European Central Bank (ECB) recently announced It extended its initiative to resolve transactions between institutions with a wholesaler Central Bank digital currency (CBDC) Payment system.
The initiative will develop in two steps. First, the CBDC settlement platform will develop with a timeline that will soon be announced. Secondly, the ECB will look at more integrated, long -term solutions, including international operations such as currency settlement.
“This is an important contribution to improving European financial market efficiency through innovation,” mentioned ECB’s board member Piero Cipollone, who monitors the initiative. “Our strategy will pay attention to the goal of the Euro system to achieve a more harmonized and integrated European economic ecosystem.”
He added that the ECB “included innovation without compromising with safety and stability.”
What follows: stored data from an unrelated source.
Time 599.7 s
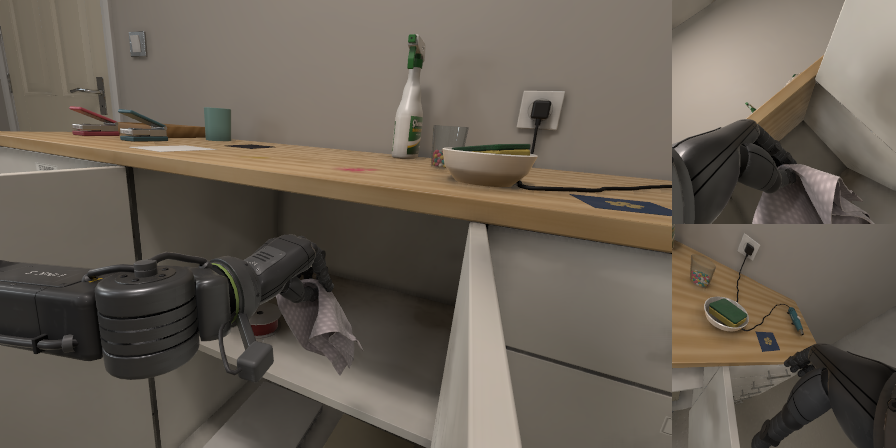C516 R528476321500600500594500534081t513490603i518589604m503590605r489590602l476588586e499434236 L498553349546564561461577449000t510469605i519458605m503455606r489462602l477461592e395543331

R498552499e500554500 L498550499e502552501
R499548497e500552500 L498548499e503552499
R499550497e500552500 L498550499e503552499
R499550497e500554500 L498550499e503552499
For some time, ECB has examined both retail Digital euros And wholesale cross -border between central banks. On Thursday, it confirmed its commitment to support “the use of innovative solutions in his market infrastructure” while maintaining the security and efficiency of his current payment system, the Trans -European automated real -time gross settlement (Target).
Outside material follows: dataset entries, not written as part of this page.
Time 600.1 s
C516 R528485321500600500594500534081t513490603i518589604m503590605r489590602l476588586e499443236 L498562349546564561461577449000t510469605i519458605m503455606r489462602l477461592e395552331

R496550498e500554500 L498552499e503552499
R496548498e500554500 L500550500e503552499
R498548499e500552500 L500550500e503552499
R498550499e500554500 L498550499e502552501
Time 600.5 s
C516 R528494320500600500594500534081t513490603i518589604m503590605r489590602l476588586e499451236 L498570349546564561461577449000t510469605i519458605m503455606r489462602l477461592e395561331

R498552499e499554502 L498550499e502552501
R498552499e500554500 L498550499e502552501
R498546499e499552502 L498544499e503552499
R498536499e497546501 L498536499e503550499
The bank said it would “continue to further analyze new technology and actively engage with public and private stakeholders.”
Digital euro development
The digital euro ”Preparation phase“Where was launched on November 1 2023to lay the foundation for the potential issuance of a digital euro.
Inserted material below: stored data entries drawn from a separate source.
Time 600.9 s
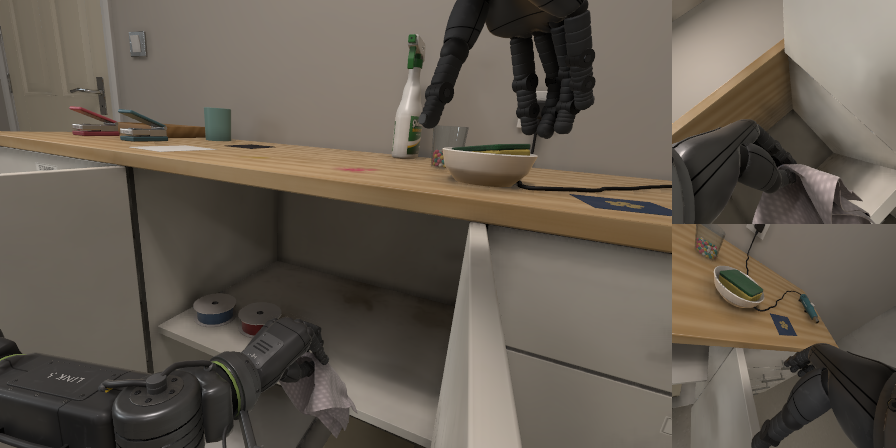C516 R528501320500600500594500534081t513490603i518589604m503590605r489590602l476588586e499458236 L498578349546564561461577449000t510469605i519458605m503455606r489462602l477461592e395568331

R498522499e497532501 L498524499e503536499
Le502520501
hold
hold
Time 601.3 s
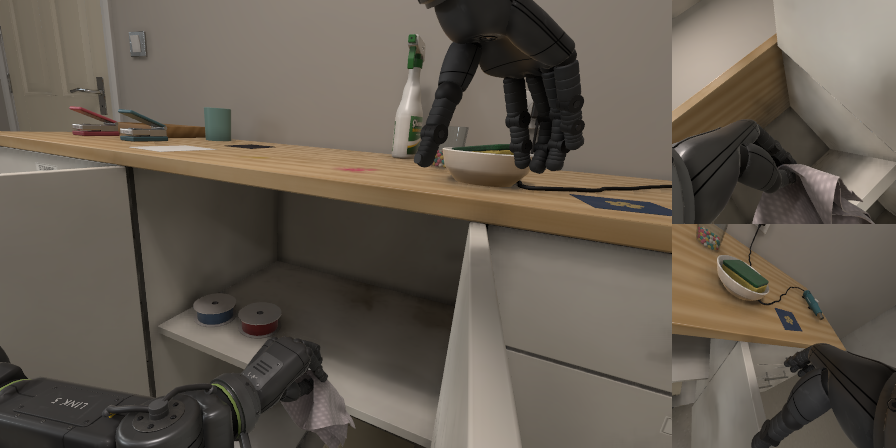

June 24, 2024, ECB Published The first report on the preparation phase, which included updates on offline functionality, contained boundaries and the tender process for digital eurocomponent suppliers. It also dealt with popular problems around integrity, followed by An ECB blog post June 13 on how to make the digital euro “really private.”
In November 2024 Required partners To test conditional payments in a CBDC simulation to Start in February 2025as well as opening applications for partners who are willing to Explore tokenization and other innovative use cases.
ECB’s latest announcement of the next step of its wholesale CBDC initiative is in sharp contrast to the latest developments in the United States Digital dollars has met much less government enthusiasm than its European counterpart.
Us takes a different rate
Over the Atlantic, the Trump 2.0 administration has set its mark on the banking and digital asset landscape with an almost constant stream of executive order and Official meetings Since January.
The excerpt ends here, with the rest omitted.